Mumu Sutisna memiliki isteri yang bernama Usye Roslina, dari pernikahannya ia memiliki empat orang anak.


Penemuan Bioregulator atau Bioreg

Berbagai eksperimen dilakukan. Akhirnya, ia menemukan hormon yang bisa membuat rumpun padi beranak-pinak lebih banyak. Mumu menamai hormon temuannya dengan nama Bioregulator atau Bioreg. Dengan menyemprotkan hormon itu ke tanaman padi muda maka jumlah anakan menjadi lebih banyak.

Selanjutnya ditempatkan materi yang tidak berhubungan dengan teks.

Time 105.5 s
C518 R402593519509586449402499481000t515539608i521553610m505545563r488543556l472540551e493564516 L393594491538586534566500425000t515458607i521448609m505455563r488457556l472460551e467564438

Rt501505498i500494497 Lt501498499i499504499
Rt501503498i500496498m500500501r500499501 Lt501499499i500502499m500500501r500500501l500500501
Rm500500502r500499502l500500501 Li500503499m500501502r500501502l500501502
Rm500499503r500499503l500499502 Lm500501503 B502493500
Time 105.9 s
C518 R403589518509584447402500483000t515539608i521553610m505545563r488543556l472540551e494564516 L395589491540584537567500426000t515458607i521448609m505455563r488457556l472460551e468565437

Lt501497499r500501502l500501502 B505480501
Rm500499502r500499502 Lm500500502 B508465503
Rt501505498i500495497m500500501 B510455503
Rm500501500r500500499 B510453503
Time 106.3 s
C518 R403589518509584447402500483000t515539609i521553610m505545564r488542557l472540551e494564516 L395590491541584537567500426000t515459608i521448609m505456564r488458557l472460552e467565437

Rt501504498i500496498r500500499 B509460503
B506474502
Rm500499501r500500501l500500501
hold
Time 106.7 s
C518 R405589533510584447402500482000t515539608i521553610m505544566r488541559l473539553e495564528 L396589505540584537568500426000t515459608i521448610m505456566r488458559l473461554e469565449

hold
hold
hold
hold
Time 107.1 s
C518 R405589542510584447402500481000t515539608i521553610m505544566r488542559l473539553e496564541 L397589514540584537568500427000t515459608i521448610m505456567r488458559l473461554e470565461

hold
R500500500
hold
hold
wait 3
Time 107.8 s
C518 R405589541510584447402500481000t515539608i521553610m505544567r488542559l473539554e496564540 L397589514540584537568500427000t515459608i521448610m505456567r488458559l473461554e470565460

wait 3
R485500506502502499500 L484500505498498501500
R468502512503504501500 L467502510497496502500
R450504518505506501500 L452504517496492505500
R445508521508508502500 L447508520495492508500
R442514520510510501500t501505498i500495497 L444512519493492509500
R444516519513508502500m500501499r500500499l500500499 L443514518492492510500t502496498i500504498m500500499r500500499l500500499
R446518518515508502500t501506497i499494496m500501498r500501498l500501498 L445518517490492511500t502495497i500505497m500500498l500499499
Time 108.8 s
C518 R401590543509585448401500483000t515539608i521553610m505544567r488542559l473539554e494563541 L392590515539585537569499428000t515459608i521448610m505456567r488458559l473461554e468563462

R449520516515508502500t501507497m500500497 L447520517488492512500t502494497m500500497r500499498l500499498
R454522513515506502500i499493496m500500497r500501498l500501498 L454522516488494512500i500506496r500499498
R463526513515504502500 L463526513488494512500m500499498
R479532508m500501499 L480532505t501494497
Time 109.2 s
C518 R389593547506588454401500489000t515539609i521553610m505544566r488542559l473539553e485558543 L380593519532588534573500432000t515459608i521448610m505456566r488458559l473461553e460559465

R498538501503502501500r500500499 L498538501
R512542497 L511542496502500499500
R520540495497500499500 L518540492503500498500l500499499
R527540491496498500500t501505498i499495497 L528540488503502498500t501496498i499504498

Rumpun padi normal umumnya berisi sekitar 35 anakan. Bioreg membuat jumlah anakan padi meningkat dua kali lipat, jadi 60-70 batang per rumpun. Sawah makin rimbun, produksi berlipat. Itu bisa dilihat dari eksperimen Mumu di berbagai lahan persawahan dengan hasil memuaskan. Di Wado, Sumedang, sawah percobaan Mumu dipupuk dengan dosis normal ditambah semprotan Bioreg memberikan hasil 8,6 ton gabah per hektare. Hasil produksi tanpa Bioreg hanya 6,1 ton gabah. Berarti, produksi naik 40%.

Bioregulator atau Bioreg
Bioregulator atau Bioreg
Pada percobaan di Soreang, Kabupaten Bandung (Jawa Barat), hasilnya lebih bagus. Di sini Bioreg mendongkrak produksi gabah dari 7,5 ton menjadi 11,4 ton per hektare. Kenaikan produksi 52%. Yang lebih menakjubkan, eksperimen Mumu di Jatilawang, Banyumas (Jawa Tengah), Bioreg bisa meningkatkan produksi hingga tiga kali lipat (naik 200%) !


Teori Mumu, 
"Bioreg menyebabkan anakan bertambah banyak dan rimbun. Sehingga proses fotosintesis lebih optimal. Hasil padi pun lebih maksimal."


Asal muasal hormon

Hormon pertumbuhan memang bukan barang baru di dunia pertanian. Berbagai hormon yang diekstrak dari pucuk tetumbuhan dan kemudian dibikin sintesisnya dipakai pada bermacam usahatani. Tapi sejauh ini belum ada yang menawarkannya untuk budidaya padi secara aman dan ekonomis, sebagaimana yang diajukan Mumu.

Mumu memanen hormon itu dari ganggang laut. Hormon dicampur dengan senyawa poliamina dan magnesium sulfur, lalu diencerkan. Untuk menyemprot satu hektare sawah, cuma diperlukan 2,5 liter Bioreg. Satu musim tanam perlu empat kali penyemprotan.


Penelitian

Selama penelitian, seluruh biayai eksperimen bersumber dari dana pribadi Mumui. Mumu pernah mengajukan proposal penelitian ke ITB tapi ditolak. ia mengaku pernah tiga kali mengajukan namun tak ada hasilnya. Alasan yang diterimanya, urusan pertanian bukan bidang di ITB, karena ada Institut Pertanian Bogor yang lebih berkompeten.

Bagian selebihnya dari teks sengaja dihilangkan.